Director, Pact - An Adoption Alliance

Beth Hall is an adoption educator who co-founded Pact, An Adoption Alliance, which is a multicultural adoption organization dedicated to addressing essential issues affecting adopted children of color. Pact offers lifelong support and placement services for birth and adoptive families with adopted kids of color. A national speaker, she is also the author of numerous articles and a book, Inside Transracial Adoption, which is filled with personal stories, practical suggestions, and theory, and delivers the message that race matters; racism is alive; and families built transracially can develop strong and binding ties. In 2010 she received the Outstanding Practitioner in Adoption Award, from the Adoption Initiative at St.

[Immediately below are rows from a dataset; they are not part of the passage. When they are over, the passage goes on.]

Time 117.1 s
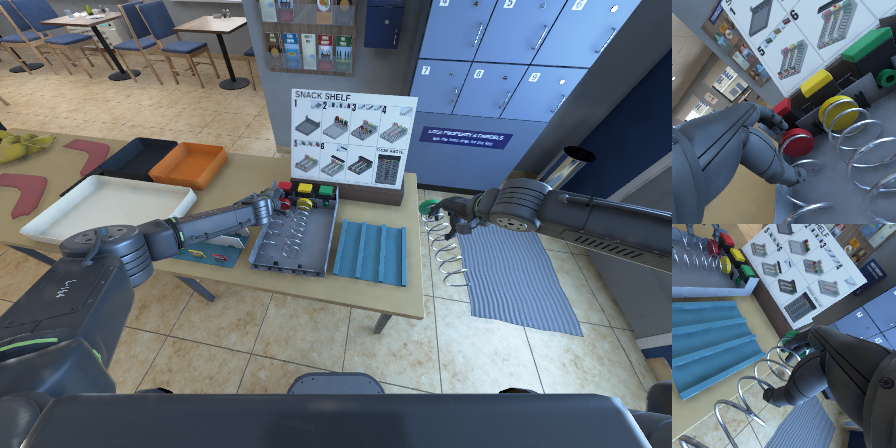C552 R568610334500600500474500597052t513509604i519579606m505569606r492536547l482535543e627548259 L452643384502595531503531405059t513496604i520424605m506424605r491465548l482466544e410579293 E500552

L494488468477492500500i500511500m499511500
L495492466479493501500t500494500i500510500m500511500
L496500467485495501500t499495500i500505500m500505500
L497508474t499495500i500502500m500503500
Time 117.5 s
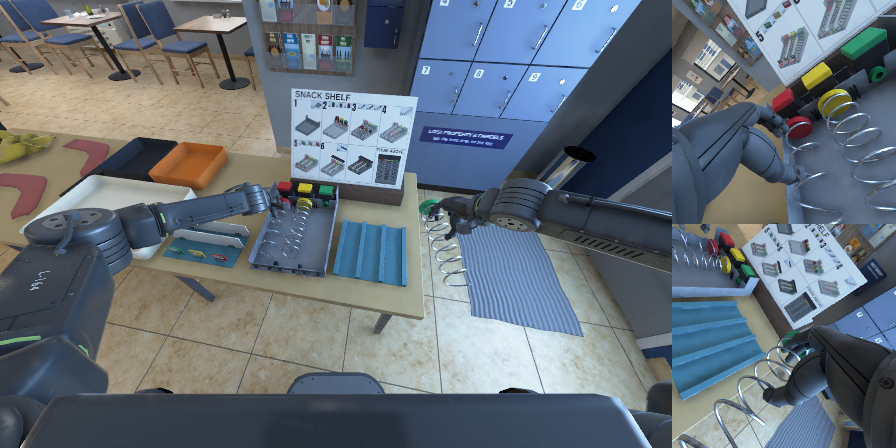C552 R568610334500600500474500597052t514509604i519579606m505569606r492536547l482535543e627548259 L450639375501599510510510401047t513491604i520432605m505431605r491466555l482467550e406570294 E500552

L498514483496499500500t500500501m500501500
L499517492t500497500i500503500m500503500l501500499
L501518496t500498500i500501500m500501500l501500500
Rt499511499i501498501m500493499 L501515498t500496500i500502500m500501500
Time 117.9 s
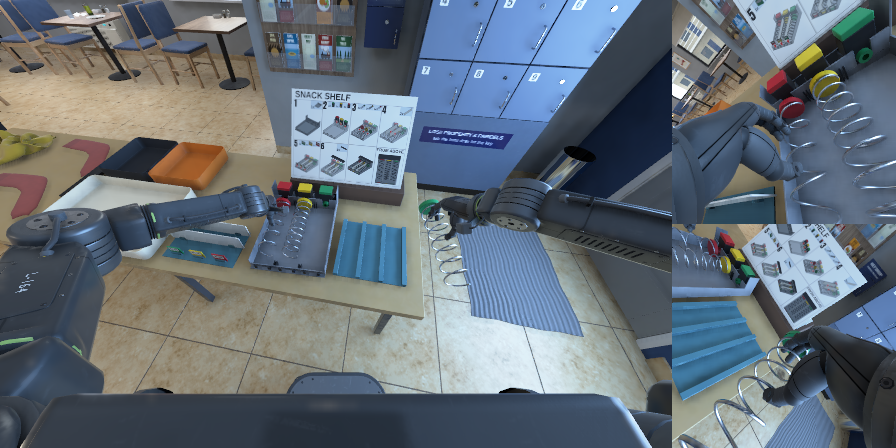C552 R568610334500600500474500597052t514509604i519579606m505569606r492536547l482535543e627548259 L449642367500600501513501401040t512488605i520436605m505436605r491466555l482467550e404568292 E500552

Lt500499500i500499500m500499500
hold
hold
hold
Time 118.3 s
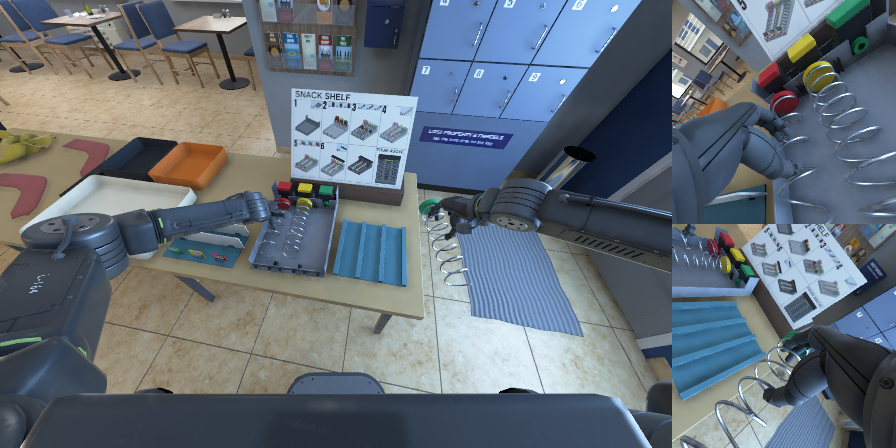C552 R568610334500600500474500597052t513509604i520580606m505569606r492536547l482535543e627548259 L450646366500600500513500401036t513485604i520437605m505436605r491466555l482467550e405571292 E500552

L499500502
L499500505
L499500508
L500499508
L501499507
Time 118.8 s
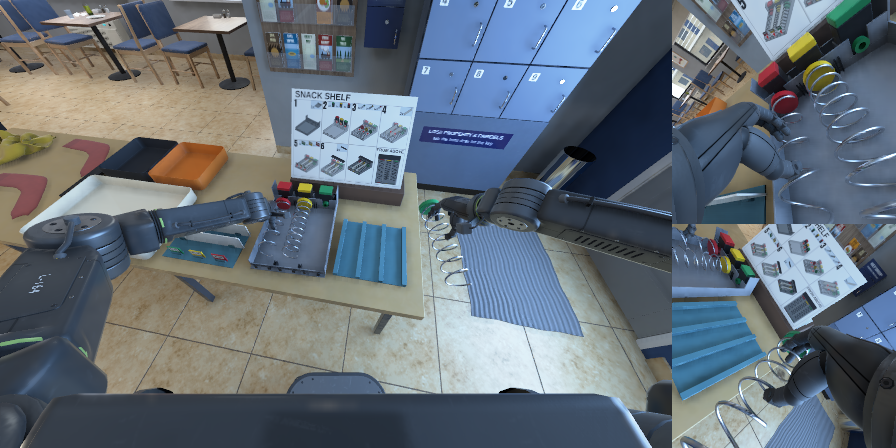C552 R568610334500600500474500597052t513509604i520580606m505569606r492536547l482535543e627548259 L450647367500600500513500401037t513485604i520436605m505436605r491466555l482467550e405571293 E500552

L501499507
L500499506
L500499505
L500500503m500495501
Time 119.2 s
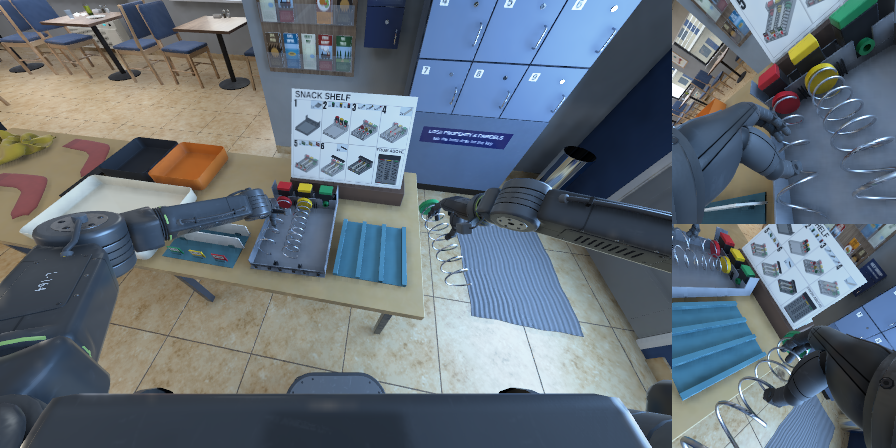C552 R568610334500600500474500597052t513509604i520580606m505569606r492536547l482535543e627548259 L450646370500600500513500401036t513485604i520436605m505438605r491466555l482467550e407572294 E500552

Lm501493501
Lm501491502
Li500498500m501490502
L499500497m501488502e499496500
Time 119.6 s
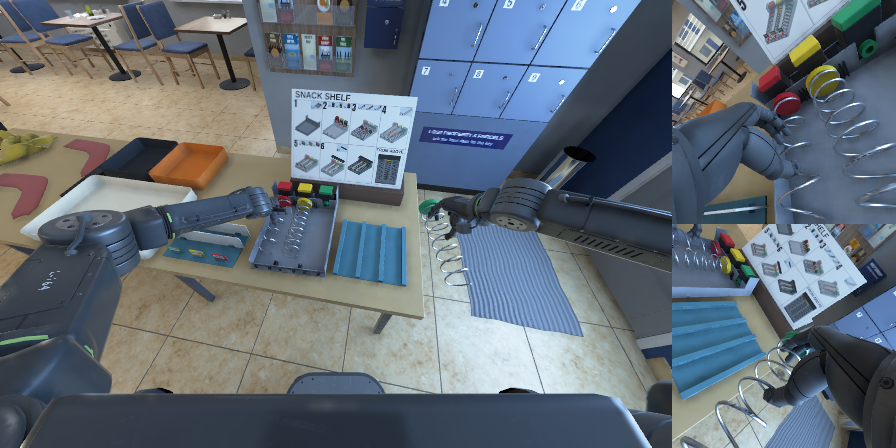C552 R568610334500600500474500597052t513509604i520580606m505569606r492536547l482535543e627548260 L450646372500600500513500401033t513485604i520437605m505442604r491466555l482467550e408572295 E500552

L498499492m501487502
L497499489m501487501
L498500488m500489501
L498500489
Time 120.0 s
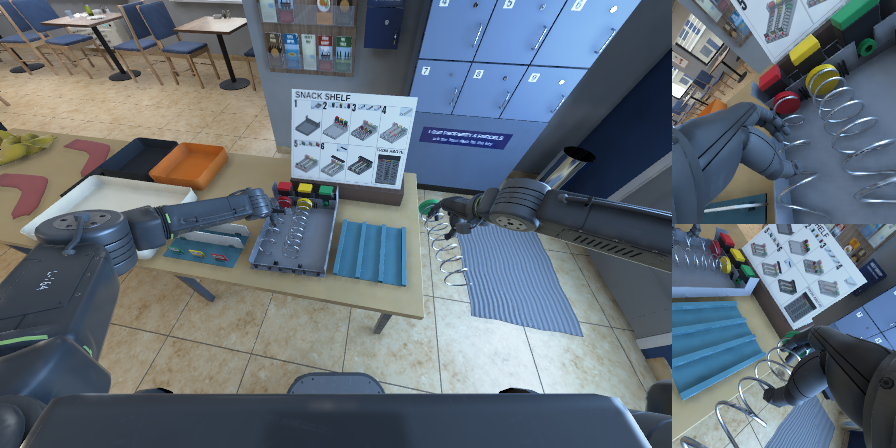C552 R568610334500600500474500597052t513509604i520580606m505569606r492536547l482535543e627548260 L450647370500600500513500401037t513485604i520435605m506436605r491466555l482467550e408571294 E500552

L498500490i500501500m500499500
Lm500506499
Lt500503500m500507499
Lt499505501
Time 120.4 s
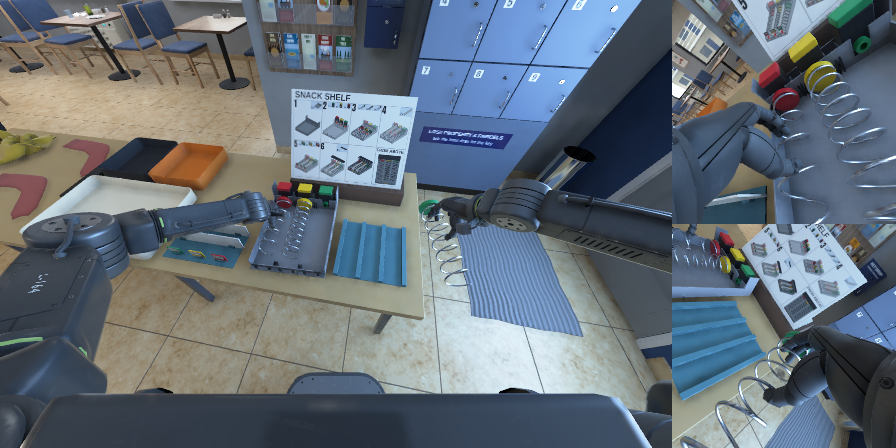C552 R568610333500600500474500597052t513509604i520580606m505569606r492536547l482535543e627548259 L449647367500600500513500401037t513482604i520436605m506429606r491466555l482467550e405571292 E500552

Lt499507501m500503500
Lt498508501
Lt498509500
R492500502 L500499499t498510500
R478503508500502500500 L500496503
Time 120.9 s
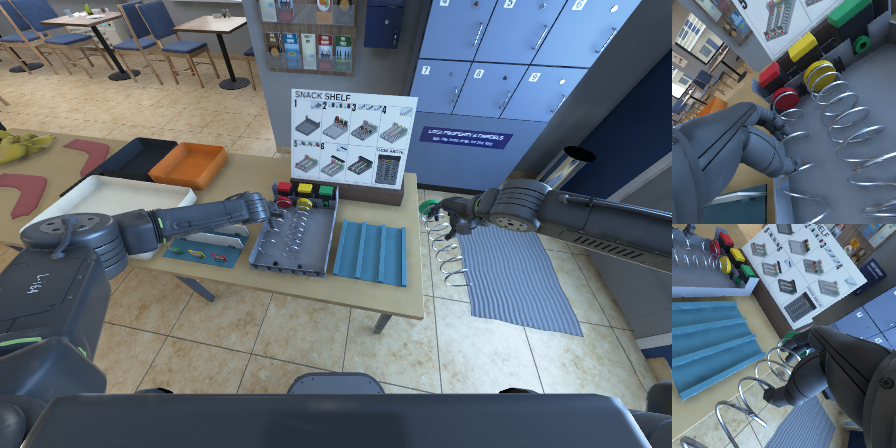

John's University. She currently serves as a contributing author and advisory board member for “Adoption Clubhouse,” a project promoting positive identity in transracially adopted children for the Evan B. Donaldson Institute for Adoption and as an Advisory Board Member for the On Your Feet Foundation, dedicated to supporting birth mothers of adopted children.Commitment to family is a way of life for Beth. She is the white adoptive mom of two young adults: Sofia, a Latina, and James, an African American. Beth grew up a member of an adoptive family—her sister, Barbara, was adopted. She lives in Oakland, California, with her husband and sometimes her adult children, when they are home.